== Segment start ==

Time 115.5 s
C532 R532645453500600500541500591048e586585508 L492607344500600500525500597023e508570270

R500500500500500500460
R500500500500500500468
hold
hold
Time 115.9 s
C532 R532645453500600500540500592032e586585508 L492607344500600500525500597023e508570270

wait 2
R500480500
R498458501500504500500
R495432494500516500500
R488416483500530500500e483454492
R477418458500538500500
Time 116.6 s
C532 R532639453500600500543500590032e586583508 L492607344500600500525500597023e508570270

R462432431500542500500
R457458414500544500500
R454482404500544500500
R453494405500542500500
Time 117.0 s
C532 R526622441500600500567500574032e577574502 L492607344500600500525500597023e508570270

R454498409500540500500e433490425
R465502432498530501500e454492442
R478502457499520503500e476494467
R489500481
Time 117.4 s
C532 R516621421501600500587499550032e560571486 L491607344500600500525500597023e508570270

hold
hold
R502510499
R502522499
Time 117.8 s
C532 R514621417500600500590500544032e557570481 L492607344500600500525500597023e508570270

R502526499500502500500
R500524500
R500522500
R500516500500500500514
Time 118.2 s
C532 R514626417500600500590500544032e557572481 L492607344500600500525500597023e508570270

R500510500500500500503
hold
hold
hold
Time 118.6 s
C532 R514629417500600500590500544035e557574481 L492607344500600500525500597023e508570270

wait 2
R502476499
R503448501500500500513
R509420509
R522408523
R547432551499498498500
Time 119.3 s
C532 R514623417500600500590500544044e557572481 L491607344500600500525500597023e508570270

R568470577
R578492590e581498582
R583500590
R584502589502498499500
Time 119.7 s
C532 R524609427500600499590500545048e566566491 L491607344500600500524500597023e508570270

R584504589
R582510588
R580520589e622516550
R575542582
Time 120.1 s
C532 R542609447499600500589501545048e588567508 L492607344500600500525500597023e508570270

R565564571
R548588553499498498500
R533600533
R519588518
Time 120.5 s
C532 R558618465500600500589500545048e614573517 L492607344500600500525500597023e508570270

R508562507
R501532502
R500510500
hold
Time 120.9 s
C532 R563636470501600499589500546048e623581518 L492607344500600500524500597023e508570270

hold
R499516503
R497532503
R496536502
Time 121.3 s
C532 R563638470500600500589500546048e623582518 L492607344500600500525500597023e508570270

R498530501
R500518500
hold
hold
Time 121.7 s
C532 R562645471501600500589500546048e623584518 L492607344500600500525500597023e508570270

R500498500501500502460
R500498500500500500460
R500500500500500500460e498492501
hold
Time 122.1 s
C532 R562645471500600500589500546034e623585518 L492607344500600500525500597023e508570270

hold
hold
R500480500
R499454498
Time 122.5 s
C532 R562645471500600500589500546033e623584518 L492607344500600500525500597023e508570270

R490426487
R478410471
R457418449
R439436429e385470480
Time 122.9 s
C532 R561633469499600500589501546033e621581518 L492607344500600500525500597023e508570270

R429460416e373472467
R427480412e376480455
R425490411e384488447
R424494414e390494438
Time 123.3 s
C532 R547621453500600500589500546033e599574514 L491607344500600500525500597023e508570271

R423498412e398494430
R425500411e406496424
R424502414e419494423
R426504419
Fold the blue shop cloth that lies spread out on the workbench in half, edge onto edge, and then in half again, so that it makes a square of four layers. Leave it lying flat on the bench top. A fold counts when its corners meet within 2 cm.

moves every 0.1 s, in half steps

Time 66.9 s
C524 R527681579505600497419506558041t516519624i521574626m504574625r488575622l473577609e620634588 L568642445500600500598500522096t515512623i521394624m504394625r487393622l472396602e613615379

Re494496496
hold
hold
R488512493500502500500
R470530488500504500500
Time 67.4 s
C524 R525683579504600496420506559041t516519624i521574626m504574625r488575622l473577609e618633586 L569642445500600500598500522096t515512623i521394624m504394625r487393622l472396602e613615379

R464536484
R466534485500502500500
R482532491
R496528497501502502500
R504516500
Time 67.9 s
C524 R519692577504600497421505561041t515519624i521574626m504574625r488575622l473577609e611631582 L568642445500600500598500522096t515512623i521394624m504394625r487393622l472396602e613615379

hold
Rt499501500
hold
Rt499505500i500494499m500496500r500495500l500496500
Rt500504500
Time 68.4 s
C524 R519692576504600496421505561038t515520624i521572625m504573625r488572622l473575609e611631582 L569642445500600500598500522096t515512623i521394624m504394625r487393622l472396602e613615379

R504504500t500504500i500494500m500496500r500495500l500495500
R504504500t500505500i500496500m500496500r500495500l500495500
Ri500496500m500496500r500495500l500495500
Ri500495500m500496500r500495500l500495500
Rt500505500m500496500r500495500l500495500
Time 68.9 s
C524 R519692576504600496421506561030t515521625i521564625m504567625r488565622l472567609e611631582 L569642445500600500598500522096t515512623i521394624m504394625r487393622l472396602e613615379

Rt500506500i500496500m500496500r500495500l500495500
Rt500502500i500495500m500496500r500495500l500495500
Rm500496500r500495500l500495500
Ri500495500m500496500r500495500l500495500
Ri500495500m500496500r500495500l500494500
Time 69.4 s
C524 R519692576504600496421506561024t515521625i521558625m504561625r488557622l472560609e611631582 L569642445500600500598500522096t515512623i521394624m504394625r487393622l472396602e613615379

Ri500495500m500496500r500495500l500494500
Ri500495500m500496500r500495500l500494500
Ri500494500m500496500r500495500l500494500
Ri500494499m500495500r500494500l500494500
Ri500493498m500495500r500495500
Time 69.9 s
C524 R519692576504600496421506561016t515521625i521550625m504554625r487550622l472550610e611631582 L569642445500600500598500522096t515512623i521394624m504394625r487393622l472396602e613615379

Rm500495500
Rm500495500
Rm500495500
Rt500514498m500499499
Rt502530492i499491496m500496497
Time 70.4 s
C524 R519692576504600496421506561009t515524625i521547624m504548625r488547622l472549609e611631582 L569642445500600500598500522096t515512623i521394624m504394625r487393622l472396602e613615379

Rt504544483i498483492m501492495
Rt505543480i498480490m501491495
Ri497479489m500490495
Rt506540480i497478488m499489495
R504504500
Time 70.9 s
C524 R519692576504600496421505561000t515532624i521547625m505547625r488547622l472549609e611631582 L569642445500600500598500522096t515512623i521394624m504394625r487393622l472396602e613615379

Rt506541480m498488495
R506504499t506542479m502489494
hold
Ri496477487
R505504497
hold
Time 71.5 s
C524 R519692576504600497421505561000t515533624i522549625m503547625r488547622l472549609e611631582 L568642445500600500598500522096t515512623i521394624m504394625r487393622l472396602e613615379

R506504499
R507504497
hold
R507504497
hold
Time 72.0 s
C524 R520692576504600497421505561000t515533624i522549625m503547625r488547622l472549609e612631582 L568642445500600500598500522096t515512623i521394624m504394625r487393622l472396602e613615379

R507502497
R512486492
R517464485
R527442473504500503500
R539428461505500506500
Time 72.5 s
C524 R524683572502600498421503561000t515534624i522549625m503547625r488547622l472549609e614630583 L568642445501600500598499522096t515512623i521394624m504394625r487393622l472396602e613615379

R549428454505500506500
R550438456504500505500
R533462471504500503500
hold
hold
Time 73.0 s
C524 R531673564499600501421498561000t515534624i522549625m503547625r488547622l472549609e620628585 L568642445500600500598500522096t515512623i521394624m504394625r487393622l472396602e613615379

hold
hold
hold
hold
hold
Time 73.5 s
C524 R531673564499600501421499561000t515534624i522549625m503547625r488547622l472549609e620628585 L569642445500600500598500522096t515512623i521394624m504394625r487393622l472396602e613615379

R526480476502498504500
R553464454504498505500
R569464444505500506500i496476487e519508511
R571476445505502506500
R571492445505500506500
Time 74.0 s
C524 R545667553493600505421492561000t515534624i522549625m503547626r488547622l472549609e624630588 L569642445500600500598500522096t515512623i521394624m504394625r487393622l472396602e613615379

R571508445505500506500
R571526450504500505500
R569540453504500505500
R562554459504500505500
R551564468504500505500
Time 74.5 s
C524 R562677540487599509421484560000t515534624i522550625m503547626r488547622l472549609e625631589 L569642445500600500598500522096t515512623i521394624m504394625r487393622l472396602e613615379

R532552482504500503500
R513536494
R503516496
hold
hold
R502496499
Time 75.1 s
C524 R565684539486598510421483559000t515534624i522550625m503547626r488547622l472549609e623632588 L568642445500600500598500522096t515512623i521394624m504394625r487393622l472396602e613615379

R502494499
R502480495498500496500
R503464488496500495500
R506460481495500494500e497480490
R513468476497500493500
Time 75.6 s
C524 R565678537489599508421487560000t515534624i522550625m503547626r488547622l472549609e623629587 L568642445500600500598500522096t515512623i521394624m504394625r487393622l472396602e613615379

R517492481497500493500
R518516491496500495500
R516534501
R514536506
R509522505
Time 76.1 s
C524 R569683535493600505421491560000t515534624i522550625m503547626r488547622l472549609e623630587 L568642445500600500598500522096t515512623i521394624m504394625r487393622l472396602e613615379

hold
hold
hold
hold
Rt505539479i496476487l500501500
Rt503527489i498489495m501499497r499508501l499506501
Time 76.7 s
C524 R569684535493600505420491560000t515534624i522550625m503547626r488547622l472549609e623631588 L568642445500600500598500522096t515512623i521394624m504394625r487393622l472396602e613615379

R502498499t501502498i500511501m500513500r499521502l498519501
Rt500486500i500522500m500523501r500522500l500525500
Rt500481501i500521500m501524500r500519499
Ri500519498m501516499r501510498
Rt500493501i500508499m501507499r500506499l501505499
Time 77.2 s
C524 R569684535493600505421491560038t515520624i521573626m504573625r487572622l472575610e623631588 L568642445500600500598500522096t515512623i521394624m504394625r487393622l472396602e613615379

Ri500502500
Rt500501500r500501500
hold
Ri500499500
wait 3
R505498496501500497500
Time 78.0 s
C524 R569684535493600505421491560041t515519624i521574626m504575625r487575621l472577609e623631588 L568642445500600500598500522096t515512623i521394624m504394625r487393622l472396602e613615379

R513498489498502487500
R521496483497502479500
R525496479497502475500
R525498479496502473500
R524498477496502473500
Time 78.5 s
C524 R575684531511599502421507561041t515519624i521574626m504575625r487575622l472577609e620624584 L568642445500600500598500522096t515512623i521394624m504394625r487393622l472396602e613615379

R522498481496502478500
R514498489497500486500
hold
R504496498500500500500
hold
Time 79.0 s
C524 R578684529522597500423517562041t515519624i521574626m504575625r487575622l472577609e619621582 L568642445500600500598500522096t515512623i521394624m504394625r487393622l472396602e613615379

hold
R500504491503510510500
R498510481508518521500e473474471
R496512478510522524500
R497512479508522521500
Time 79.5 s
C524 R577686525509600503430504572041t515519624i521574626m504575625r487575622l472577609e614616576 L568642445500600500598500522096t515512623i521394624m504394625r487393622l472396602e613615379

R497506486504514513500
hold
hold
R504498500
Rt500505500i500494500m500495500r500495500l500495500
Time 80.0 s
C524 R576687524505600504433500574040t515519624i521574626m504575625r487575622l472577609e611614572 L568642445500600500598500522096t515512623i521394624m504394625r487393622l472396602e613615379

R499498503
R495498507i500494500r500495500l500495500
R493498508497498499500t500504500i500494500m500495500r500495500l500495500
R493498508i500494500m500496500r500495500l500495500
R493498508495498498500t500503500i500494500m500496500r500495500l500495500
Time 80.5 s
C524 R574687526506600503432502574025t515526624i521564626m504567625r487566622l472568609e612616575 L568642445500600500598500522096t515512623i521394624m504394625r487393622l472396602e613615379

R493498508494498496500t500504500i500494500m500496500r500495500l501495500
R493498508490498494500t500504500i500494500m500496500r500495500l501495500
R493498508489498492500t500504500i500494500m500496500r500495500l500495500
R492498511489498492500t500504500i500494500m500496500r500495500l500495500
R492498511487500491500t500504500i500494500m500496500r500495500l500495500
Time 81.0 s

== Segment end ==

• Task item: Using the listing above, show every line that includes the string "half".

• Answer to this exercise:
Fold the blue shop cloth that lies spread out on the workbench in half, edge onto edge, and then in half again, so that it makes a square of four layers. Leave it lying flat on the bench top. A fold counts when its corners meet within 2 cm.
moves every 0.1 s, in half steps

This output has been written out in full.